А ко всему прочему, смертельный яд источала панорамная фотография сотрудников редакции, сделанная в честь 25-летия газеты, где над головами некоторых из них стояли крестики — над головами умерших. Я был третьим справа, в шляпе-канотье, в галстуке, завязанном широким узлом и заткнутом булавкой с жемчужиной, в бравых усах, как штатский полковник, их я носил до сорока лет, и очочках в металлической оправе, точно у подслеповатого семинариста, в которых полвека спустя я уже не нуждался. Я видел эту фотографию в разные годы в разных кабинетах, но только на этот раз до меня дошел ее посыл: из сорока восьми человек, работавших здесь с самого начала, только четверо были еще живы, и младший из нас отбывал двадцатилетний срок за серийные убийства.

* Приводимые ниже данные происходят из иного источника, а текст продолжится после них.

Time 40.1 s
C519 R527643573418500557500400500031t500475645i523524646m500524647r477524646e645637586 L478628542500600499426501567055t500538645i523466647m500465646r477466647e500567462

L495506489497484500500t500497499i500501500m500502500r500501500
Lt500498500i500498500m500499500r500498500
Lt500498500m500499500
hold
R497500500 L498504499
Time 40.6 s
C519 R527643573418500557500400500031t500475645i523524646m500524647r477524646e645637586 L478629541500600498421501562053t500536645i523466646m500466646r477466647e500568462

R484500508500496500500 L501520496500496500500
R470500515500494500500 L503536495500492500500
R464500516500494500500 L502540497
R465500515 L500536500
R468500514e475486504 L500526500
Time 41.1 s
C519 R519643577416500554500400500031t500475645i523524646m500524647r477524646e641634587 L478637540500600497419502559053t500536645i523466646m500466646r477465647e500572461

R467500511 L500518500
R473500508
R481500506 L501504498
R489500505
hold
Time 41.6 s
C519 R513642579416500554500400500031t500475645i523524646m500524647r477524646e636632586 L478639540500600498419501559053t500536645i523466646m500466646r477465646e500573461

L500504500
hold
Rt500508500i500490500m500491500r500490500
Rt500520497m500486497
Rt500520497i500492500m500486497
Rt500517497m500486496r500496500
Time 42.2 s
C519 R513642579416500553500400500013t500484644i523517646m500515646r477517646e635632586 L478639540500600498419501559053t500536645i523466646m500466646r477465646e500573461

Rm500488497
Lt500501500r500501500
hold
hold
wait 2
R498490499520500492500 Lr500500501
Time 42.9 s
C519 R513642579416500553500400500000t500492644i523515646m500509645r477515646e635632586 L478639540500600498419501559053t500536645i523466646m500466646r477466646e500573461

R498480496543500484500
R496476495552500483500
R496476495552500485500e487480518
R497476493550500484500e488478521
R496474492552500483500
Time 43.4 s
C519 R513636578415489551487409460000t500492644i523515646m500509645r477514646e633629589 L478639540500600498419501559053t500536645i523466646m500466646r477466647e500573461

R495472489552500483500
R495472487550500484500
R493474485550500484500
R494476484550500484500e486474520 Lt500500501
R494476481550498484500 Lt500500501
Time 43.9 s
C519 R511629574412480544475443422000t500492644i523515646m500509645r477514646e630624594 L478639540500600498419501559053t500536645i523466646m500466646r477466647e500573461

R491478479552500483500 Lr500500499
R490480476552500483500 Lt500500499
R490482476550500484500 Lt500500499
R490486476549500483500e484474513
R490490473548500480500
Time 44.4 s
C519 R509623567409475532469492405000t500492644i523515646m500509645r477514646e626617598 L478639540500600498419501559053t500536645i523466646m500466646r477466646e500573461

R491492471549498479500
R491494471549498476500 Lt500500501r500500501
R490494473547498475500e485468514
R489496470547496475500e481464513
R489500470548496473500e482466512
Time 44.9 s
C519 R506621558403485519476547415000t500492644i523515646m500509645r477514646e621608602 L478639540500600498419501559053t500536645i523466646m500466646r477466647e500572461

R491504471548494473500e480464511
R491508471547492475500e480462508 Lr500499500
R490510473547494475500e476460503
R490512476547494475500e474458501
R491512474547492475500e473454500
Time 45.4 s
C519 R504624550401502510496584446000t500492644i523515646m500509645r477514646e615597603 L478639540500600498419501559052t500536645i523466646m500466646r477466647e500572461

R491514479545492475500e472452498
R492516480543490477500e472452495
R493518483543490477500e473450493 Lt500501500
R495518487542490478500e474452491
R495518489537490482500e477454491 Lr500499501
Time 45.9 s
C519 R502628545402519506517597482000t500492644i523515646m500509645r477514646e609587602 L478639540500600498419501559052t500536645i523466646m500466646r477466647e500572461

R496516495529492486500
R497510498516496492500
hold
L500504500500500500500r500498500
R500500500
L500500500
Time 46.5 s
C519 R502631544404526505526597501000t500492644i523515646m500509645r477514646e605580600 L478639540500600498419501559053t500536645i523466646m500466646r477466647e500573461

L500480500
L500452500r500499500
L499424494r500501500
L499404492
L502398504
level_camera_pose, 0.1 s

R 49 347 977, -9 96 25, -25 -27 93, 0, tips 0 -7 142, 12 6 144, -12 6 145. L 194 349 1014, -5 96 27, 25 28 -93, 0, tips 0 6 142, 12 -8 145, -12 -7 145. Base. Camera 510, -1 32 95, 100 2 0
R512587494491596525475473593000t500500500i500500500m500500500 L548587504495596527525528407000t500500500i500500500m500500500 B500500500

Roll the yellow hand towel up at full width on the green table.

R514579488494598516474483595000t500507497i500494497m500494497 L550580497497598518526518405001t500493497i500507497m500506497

Директор закончил разговор и, заметив, что я смотрю на фотографию, улыбнулся. «Крестики ставил не я, — сказал он. — По-моему, это дурной вкус. — Он сел за стол и заговорил другим тоном: — Позвольте сказать вам, что вы — самый непредсказуемый человек из всех, кого я знал. — И на мое удивление — взял быка за рога: — Я имею в виду ваше заявление об уходе. — Я едва успел сказать: „Это — вся жизнь“. Он возразил, что потому-то это — не выход. А статья показалась ему замечательной, и все размышления о старости — лучшее, что приходилось ему читать, а потому никакого смысла не было заканчивать ее решением, более похожим на гражданскую смерть. „К счастью, — сказал директор, — Гнусный Снежный Человек прочитал ее, когда та уже была сверстана, и она показалась ему неприемлемой. Не посоветовавшись ни с кем, он вымарал ее своим карандашом Торквемады. Когда я узнал об этом сегодня утром, велел направить властям ноту протеста. Это мой долг, однако, между нами, признаюсь, что я благодарен цензору за самоуправство. Но не намерен допускать, чтобы нота осталась без внимания“.